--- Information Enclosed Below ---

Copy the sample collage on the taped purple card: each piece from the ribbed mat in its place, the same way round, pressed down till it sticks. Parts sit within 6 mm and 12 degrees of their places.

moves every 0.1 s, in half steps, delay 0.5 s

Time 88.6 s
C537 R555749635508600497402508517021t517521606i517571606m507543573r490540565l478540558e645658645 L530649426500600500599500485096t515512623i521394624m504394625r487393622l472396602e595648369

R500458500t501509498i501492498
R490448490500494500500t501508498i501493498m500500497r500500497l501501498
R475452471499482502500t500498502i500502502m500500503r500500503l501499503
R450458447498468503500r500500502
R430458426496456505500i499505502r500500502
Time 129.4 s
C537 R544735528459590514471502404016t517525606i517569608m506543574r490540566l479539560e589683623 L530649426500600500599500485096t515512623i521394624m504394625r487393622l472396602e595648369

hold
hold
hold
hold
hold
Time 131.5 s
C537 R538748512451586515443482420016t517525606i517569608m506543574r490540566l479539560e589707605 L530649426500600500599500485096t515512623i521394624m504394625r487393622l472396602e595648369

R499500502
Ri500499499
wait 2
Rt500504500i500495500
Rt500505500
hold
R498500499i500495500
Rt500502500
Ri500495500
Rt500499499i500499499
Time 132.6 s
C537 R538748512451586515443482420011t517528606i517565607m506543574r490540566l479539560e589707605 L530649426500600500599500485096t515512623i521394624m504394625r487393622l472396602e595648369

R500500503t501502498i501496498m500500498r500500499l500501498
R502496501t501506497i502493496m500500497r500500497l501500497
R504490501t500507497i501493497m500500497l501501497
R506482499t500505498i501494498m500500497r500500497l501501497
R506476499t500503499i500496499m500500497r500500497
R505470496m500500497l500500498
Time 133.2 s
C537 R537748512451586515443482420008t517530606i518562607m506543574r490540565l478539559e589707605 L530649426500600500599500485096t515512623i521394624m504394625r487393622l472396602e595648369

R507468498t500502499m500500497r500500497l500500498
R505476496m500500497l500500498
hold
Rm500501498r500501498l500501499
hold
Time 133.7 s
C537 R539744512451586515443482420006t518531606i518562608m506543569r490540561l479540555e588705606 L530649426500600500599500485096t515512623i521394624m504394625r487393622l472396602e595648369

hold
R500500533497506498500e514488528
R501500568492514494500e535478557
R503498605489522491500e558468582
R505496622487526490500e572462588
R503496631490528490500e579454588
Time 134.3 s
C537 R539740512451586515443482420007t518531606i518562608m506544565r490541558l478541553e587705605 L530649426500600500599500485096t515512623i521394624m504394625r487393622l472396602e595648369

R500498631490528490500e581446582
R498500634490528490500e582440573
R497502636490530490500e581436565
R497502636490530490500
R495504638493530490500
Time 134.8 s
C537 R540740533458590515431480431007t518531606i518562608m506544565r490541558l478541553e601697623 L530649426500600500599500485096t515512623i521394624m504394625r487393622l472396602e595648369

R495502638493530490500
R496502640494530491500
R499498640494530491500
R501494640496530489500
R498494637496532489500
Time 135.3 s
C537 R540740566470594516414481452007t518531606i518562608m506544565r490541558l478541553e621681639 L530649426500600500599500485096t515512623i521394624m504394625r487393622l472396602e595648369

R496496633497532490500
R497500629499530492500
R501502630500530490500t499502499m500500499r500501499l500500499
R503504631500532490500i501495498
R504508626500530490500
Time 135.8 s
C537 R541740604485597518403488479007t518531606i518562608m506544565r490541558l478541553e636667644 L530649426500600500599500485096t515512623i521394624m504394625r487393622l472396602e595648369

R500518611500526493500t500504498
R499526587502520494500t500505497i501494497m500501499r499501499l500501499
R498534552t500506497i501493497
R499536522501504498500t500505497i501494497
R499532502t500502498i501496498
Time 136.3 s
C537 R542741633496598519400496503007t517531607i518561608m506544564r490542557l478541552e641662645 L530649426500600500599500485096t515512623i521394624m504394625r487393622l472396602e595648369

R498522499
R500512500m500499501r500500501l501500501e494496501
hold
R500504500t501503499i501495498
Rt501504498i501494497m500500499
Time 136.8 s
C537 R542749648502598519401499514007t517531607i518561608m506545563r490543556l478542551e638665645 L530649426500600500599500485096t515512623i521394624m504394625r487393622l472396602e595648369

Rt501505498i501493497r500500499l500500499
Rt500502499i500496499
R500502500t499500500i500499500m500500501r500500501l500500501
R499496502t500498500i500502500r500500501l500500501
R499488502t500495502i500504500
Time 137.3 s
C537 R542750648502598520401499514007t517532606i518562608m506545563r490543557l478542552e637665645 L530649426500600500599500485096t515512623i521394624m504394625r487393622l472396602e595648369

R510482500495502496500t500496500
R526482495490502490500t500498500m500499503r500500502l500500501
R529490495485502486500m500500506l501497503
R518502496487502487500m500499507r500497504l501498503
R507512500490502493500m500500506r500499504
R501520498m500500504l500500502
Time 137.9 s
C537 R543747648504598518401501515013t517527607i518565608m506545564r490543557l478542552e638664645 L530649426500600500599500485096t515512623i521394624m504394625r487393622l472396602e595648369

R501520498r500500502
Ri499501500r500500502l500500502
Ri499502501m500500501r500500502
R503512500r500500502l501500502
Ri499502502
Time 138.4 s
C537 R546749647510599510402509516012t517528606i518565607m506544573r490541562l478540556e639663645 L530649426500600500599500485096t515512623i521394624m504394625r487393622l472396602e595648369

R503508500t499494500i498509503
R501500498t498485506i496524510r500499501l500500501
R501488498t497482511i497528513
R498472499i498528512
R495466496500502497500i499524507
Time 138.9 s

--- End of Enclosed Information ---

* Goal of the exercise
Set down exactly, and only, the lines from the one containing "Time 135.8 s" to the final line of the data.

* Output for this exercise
Time 135.8 s
C537 R541740604485597518403488479007t518531606i518562608m506544565r490541558l478541553e636667644 L530649426500600500599500485096t515512623i521394624m504394625r487393622l472396602e595648369

R500518611500526493500t500504498
R499526587502520494500t500505497i501494497m500501499r499501499l500501499
R498534552t500506497i501493497
R499536522501504498500t500505497i501494497
R499532502t500502498i501496498
Time 136.3 s
C537 R542741633496598519400496503007t517531607i518561608m506544564r490542557l478541552e641662645 L530649426500600500599500485096t515512623i521394624m504394625r487393622l472396602e595648369

R498522499
R500512500m500499501r500500501l501500501e494496501
hold
R500504500t501503499i501495498
Rt501504498i501494497m500500499
Time 136.8 s
C537 R542749648502598519401499514007t517531607i518561608m506545563r490543556l478542551e638665645 L530649426500600500599500485096t515512623i521394624m504394625r487393622l472396602e595648369

Rt501505498i501493497r500500499l500500499
Rt500502499i500496499
R500502500t499500500i500499500m500500501r500500501l500500501
R499496502t500498500i500502500r500500501l500500501
R499488502t500495502i500504500
Time 137.3 s
C537 R542750648502598520401499514007t517532606i518562608m506545563r490543557l478542552e637665645 L530649426500600500599500485096t515512623i521394624m504394625r487393622l472396602e595648369

R510482500495502496500t500496500
R526482495490502490500t500498500m500499503r500500502l500500501
R529490495485502486500m500500506l501497503
R518502496487502487500m500499507r500497504l501498503
R507512500490502493500m500500506r500499504
R501520498m500500504l500500502
Time 137.9 s
C537 R543747648504598518401501515013t517527607i518565608m506545564r490543557l478542552e638664645 L530649426500600500599500485096t515512623i521394624m504394625r487393622l472396602e595648369

R501520498r500500502
Ri499501500r500500502l500500502
Ri499502501m500500501r500500502
R503512500r500500502l501500502
Ri499502502
Time 138.4 s
C537 R546749647510599510402509516012t517528606i518565607m506544573r490541562l478540556e639663645 L530649426500600500599500485096t515512623i521394624m504394625r487393622l472396602e595648369

R503508500t499494500i498509503
R501500498t498485506i496524510r500499501l500500501
R501488498t497482511i497528513
R498472499i498528512
R495466496500502497500i499524507
Time 138.9 s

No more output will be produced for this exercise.